MyNetwork TV's shift last week from a TV network to a “programming service” has syndicators salivating. The change will leave at least six hours per week of primetime programming up for grabs, and that could be good news for program distributors, whether big studios or smaller independents.
So far, MyNetwork TV (MNT) has scheduled just three nights of its 10-hour weekly schedule. A double block of NBC Universal's Law & Order: Criminal Intent, coming off a run as a syndicated strip, will air one night. WWE's Smackdown will still air on Friday nights. A movie will occupy another night.
MNT affiliates already programmed Sunday nights themselves, and now they will also program Saturday nights. That means syndicators have several new opportunities to sell shows into primetime.
“Any time there's an opportunity to provide programming, we're interested,” says Ken Werner, president of Warner Bros.

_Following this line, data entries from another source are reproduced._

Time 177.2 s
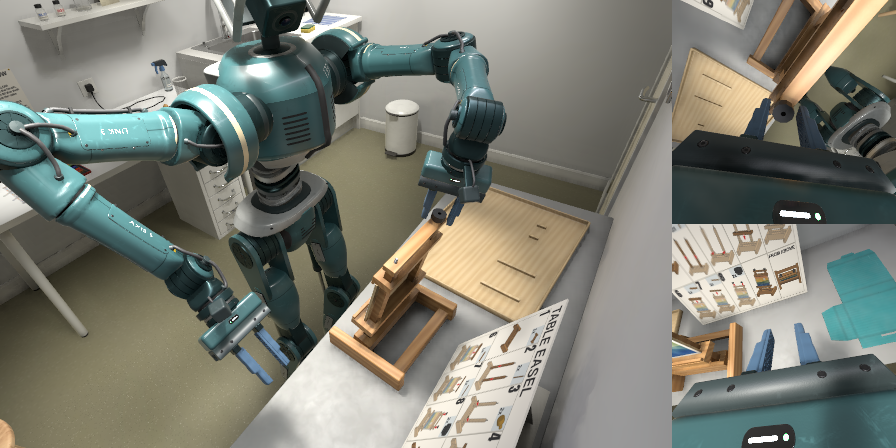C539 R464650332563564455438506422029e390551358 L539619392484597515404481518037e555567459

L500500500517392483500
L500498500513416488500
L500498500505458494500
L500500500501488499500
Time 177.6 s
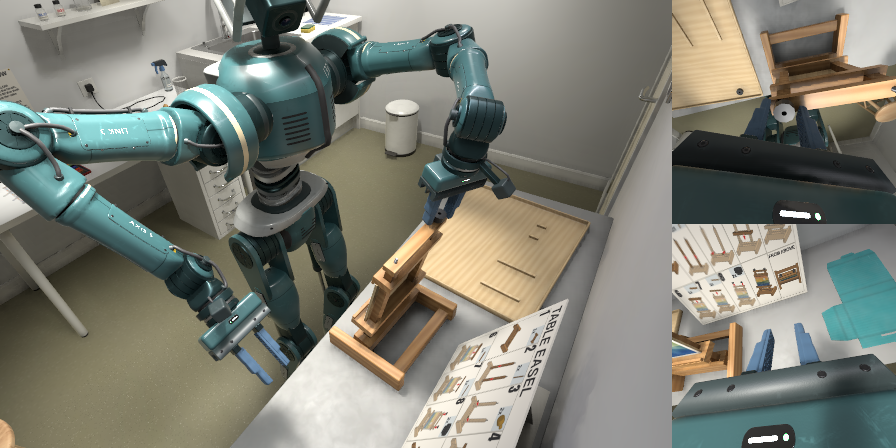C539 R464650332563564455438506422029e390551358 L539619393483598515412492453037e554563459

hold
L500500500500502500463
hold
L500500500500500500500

Domestic Television Distribution.
Dave Morgan, president of Litton Entertainment, says he's already seen sales for his Brian McKnight Show spike since MNT made its announcement. “We've been anticipating that one of these two new networks would need to start retreating from original programming because of the high cost of residuals and the dwindling ad market,” Morgan says. “Launching Brian McKnight was part of reading those tea leaves.” Many stations have picked up McKnight for their Saturday night prime.

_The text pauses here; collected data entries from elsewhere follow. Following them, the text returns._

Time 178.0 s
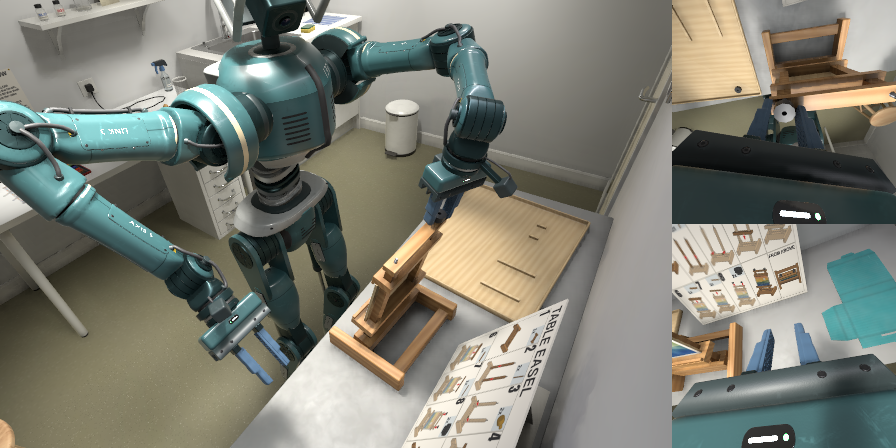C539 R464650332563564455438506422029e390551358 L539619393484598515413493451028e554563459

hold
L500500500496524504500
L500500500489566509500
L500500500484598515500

MNT is looking at any and all programming, from off-net dramas to first-run talk, to fill its remaining four hours of prime. “People are flying out of the woodwork on this one—syndicators, producers, production companies,” says Frank Cicha, senior VP of programming for Fox Television Stations.
But there are several obstacles in the path to programming MyNetwork TV. First, many shows are already cleared nationwide, whether in syndication or on cable. For example, USA Network has the Monday-through-Friday rights to NBCU's House. That means MNT wouldn't be able to add House during the week. It would also be tough to add a popular first-run show, like Oprah or Ellen, to its primetime because those shows are already cleared in other time periods in most markets.

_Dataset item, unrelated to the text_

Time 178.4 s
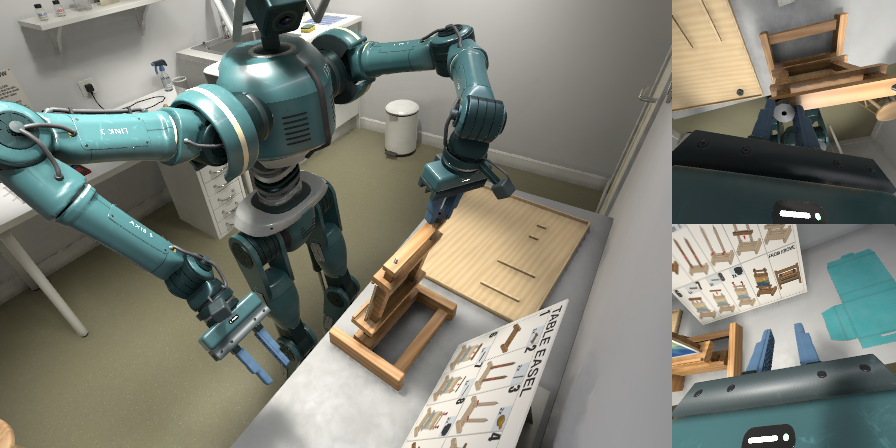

In addition, networks must pay hefty residual fees to the guilds when shows air on broadcast television. Broadcast networks and TV stations pay set residual fees, no matter how much revenue a show is earning. Cable networks pay a percentage of total revenue, giving cable an advantage when it comes to picking up off-net programs.
Still, there are plenty of shows not in syndication or on cable that could be a good option for MNT, such as Warner Bros.' Nip/Tuck or NBCU's Friday Night Lights.